In a corner is the Barbot, a robot that, when it works, pours and
stirs an absinthe cocktail called a Sazerac.
Such projects -- not to mention a giant Lite-Brite and a toy piano
that plays Philip Glass's "Modern Love Waltz" -- may seem frivolous.
But Zach Hoeken Smith, a NYC Resistor cofounder, thinks something
important is going on. The computer kits sold by companies such as
Apple in the 1970s were demeaned as toys, he says, but ended up
launching the personal computer revolution.
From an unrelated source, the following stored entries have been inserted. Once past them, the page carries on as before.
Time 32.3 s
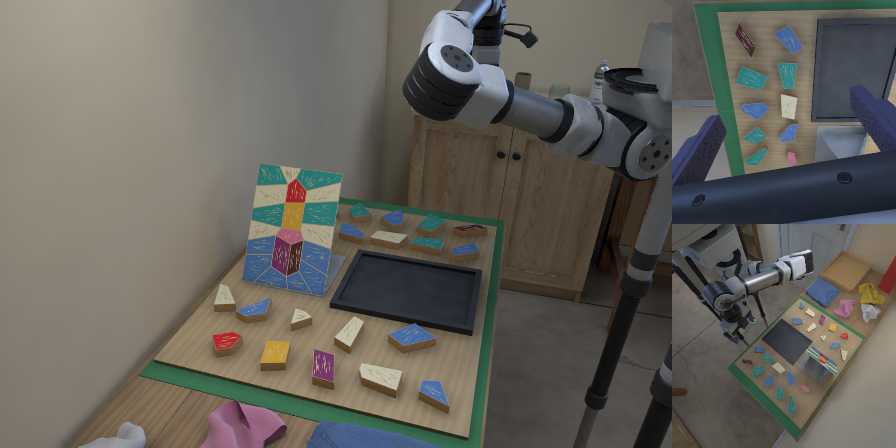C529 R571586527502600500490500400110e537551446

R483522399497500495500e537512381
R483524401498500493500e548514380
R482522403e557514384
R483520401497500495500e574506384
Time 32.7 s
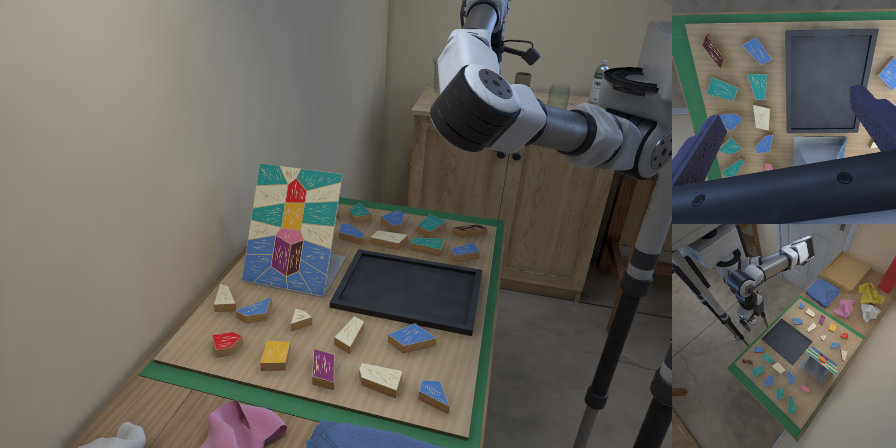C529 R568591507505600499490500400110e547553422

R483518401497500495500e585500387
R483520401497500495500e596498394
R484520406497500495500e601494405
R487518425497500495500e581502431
Mr. Smith, 25, studied computer science at the University of Iowa, and
worked as a Web developer. But a few years ago, he started playing
with an "Arduino" -- an open-source microcontroller. These are used as
the "electric brains" for everything from wall-avoiding robots to a
hat that pokes the wearer's heads if the person stops smiling. "I was
hooked," he recalls.
Intrigued by the idea of making a machine than can build its own
parts, Mr. Smith got interested in "rapid prototyping machines" -- 3D
printers that lay down layers of materials like plastic to form
objects. The technology is used by manufacturers to make prototypes,
with industrial machines typically costing tens of thousands of
dollars.
Mr. Smith's NYC Resistor friends Mr. Pettis and Adam Mayer joined the
project. Using off-the-shelf electronics and parts, along with a laser
cutter, they came up with a machine. Now they're selling kits to make
3D printers.
Their company, MakerBot Industries, has shipped 350 of the $750 kits
so far. They hired two employees, started paying themselves, and are
building another 150 kits for their next shipment.
Adam Elkins and members of a hackerspace in Philadelphia, called Hive
76, bought one kit and built the machine. Mr. Elkins, a 28-year-old
system administrator for a software company, says he doesn't have
access to a lot of space, so he goes to the hackerspace to build.
"There's no man-cave I can go to and do things."
The first thing he made on the 3D printer was a black plastic ring
topped off with white plastic jewel. Last month, he presented it to
his girlfriend, along with a marriage proposal. She said yes.